Cytosine is a nucleic base that is a building block of DNA and RNA. It and three other nucleic bases make up the genetic code of every living thing.
What is cytosine?
The exact chemical name of cytosine is 4-amino-1H-pyrimidin-2-one because the amino group of the nucleic base is located at the fourth standard position of a scaffold of pyrimidine. Pyrimidine is a molecule whose structure is formed by a six-membered ring with two nitrogen atoms. An oxygen atom occupies the second position. Pyrimidine is an inorganic particle; it serves as the basis for numerous other constructs such as cytosine, in which it represents an important building block. Cytosine is only partially soluble in ethanol and water. Its normal physical state is solid, with a melting point of 320 to 325 °C. Cytosine is thus one of the more robust chemical compounds. In its pure form, the nucleic base must be labeled “irritant” because it can irritate mucous membranes and cause inflammation. However, cytosine elicits this reaction only in unnatural concentrations, such as do not occur in nature and are produced only by artificial biochemical synthesis.
Function, action, and roles
Cytosine is one of the four nucleic bases that, together with sugar molecules, form DNA (deoxyribonucleic acid) and the similar RNA (ribonucleic acid). Cytosine thus plays an important role in the storage of hereditary information, which is responsible for the control of cells as well as heredity. DNA consists of long chains of so-called nucleotides. In order for the building block cytosine to become a nucleotide, it must combine with other building blocks. The nucleotide consists of a sugar molecule, a phosphate acid and a base. In human DNA, the sugar molecule is a so-called pentose; the name pentose refers to the pentagonal structure of the sugar. Special enzymes read the DNA in the cell nucleus and make a copy, which then passes out of the nucleus. There it is read again by other enzymes and translated into proteins. Biology therefore refers to this process as translation. During translation, the enzyme responsible selects the appropriate protein molecule for each code, which consists of three base pairs, and forms long chains from them. Cytosine forms a so-called base pair together with guanine, another nucleic base. The two DNA building blocks can form a bond with each other like two pieces of a puzzle – but not with the other two nucleic bases, thymine and adenine. Cytosine and guanine combine with the aid of a hydrogen bridge and can dissolve this again by splitting off hydrogen. Thymine is also a pyrimidine base based on the six-membered ring. All living organisms share these basic principles of inheritance and are based on the same basic genetic material. It is only the sequence of base pairs that determines which organism emerges from the genetic code, what shape it takes, and what functions it can perform.

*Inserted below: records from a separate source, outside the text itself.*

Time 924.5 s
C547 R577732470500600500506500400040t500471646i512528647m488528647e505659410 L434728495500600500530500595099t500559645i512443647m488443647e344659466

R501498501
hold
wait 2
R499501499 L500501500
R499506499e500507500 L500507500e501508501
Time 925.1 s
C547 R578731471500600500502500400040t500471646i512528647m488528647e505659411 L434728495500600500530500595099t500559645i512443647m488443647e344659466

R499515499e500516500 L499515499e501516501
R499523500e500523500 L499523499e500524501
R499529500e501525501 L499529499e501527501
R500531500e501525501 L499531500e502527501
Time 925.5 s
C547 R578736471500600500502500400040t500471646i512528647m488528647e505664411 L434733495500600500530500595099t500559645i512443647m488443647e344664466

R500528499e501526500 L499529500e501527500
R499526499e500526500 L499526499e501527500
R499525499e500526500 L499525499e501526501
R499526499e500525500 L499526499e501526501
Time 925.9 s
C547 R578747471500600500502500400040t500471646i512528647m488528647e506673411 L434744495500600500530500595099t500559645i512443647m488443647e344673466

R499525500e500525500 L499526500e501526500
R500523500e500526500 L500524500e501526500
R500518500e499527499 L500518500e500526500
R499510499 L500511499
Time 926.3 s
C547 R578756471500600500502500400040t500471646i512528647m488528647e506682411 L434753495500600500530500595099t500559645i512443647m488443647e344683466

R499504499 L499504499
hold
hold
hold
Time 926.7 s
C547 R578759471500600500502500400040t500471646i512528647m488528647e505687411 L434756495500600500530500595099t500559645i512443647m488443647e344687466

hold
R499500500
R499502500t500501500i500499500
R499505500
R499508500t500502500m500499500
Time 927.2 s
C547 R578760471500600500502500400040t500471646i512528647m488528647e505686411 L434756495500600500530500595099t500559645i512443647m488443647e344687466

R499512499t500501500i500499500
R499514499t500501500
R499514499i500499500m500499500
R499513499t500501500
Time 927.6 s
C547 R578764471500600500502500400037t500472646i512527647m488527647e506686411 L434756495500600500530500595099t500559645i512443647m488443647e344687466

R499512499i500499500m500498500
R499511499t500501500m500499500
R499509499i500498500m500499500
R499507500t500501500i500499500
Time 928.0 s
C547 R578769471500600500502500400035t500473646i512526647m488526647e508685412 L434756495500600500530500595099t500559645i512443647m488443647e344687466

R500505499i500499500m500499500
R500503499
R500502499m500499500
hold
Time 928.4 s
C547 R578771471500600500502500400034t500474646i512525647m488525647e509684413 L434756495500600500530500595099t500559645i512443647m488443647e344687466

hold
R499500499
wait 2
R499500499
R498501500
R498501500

Formation, occurrence and properties
Cytosine is formed from pyrimidine. This substance represents a six-membered ring with two nitrogen atoms. An NH2 group attaches to the pyrimidine with a single bond, as well as a single oxygen molecule with a double bond. In addition, a hydrogen atom attaches to one of the two nitrogen atoms of the pyrimidine ring. The natural sciences distinguish between two forms of cytosine, the tautomers. In addition to the H1 tautomer, another form of cytosine exists, the 3H tautomer. H1 tautomer and H3 tautomer differ from each other in that the various additional groups attach to different positions on the pyrimidine ring. The H1 variant occurs more frequently. There is no optimum value for cytosine; how frequently cytosine occurs in the human body depends on various factors. However, because it is found in the nucleus of every single cell, it occurs very frequently.
Diseases and disorders
Cytosine is a building block of DNA and determines the basic mechanisms of life by its place in the sequence of the genetic code along with three other bases. Accordingly, life without cytosine is not possible.For example, if sufficient basic substances from which cytosine is formed were not available during a very early phase of pregnancy, further development of the embryo would not be possible even at the stage of individual cells. A complete absence of cytosine in a living organism is therefore unthinkable. Cytosine consists of atoms that are very abundant. A deficiency as a result of inadequate nutrition is therefore also extremely unlikely. The body cell can swap cytosine, like all other bases, with another base due to errors in copying the DNA (transcription). This is a mutation, as a result of which the enzymes within the cells form incorrect protein chains. These proteins have no or only limited functionality or achieve a different effect than intended. As a result, they disrupt the regulated processes of the organism. In myoadenylate deaminase deficiency (MAD deficiency or MADD), for example, the genetic code of the AMPD1 gene has an error. At position 34 of exon 2, there should actually be cytosine; however, due to a gene defect, this position is mistakenly occupied by the nucleotide thymine. This small change has drastic effects: The code now signals “stop” at this position, which is why the enzymes synthesize only an incomplete protein during translation. As a result, MADD manifests a metabolic disorder of the skeletal muscles. It causes muscle symptoms such as cramps, weakness, and pain.